Cessationism – representative voices
‘Cessationism’ is the name given to the view that the miraculous or extraordinary gifts of the Holy Spirit ceased at the end of the apostolic age, when the canon of Scripture was complete.
Following are some representative voices (from this source). I have seen the originals of some of these quotations, but not all of them.
John Calvin (1509-1564): ‘…the gift of healing, like the rest of the miracles, which the Lord willed to be brought forth for a time, has vanished away in order to make the preaching of the Gospel marvellous for ever’ (Institutes of the Christian Religion, Bk IV:19, 18).
John Owen (1616-1683): ‘Gifts which in their own nature exceed the whole power of all our faculties, that dispensation of the Spirit is long since ceased and where it is now pretended unto by any, it may justly be suspected as an enthusiastic delusion’ (Works IV, 518).
Thomas Watson (c 1620-1686): ‘Sure, there is as much need of ordination now as in Christ’s time and in the time of the apostles, there being then extraordinary gifts in the church which are now ceased’ (The Beatitudes, 140).
Matthew Henry (1662-1714): Speaking of the ‘gift of tongues,’ he said, “These and other gifts of prophecy, being a sign, have long since ceased and been laid aside, and we have no encouragement to expect the revival of them; but, on the contrary, are directed to call the Scriptures the more sure word of prophecy, more sure than voices from Heaven; and to them we are directed to take heed, to search them, and to hold them fast …’ (Preface to Vol IV of his Exposition of the OT & NT, vii).
Jonathan Edwards (1703-1758): ‘Of the extraordinary gifts, they were given ‘in order to the founding and establishing of the church in the world. But since the canon of Scriptures has been completed, and the Christian church fully founded and established, these extraordinary gifts have ceased’ (Charity and its Fruits, 29).

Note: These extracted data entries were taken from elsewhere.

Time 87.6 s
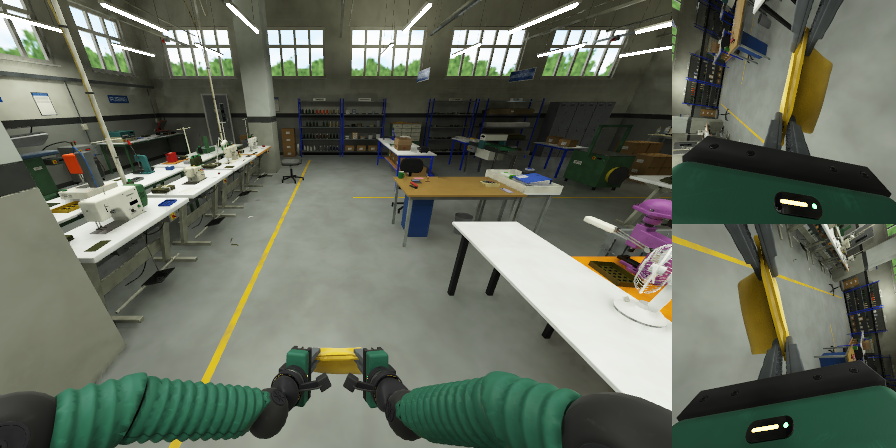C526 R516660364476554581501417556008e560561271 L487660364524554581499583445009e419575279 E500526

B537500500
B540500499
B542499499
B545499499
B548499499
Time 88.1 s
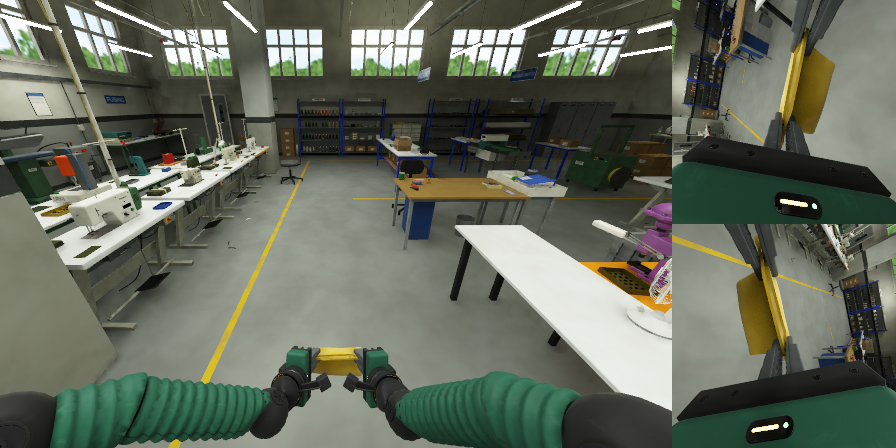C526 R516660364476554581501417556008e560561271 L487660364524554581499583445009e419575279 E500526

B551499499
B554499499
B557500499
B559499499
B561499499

George Whitefield (1714-1770): ‘… the karismata, the miraculous gifts conferred on the primitive church … have long ceased …’ (Second Letter to the Bishop of London, Works, Vol. IV, 167).
James Buchanan (1804-1870): ‘The miraculous gifts of the Spirit have long since been withdrawn. They were used for a temporary purpose’ (The Office and Work of the Holy Spirit, 34)
Robert L. Dabney (1820-1898): ‘After the early church had been established, the same necessity for supernatural signs now no longer existed, and God, Who is never wasteful in His expedients, withdrew them … miracles, if they became ordinary, would cease to be miracles, and would be referred by men to customary law’ (‘Prelacy a Blunder,’ Discussions: Evangelical and Theological, Vol. 2, 236-237).
Benjamin B. Warfield (1851-1921): ‘These gifts were … distinctively the authentication of the apostles. They were part of the credentials of the apostles as the authoritative agents of God in founding the church. Their function thus confirmed them to distinctively the apostolic church and they necessarily passed away with it’ (Counterfeit Miracles, 6).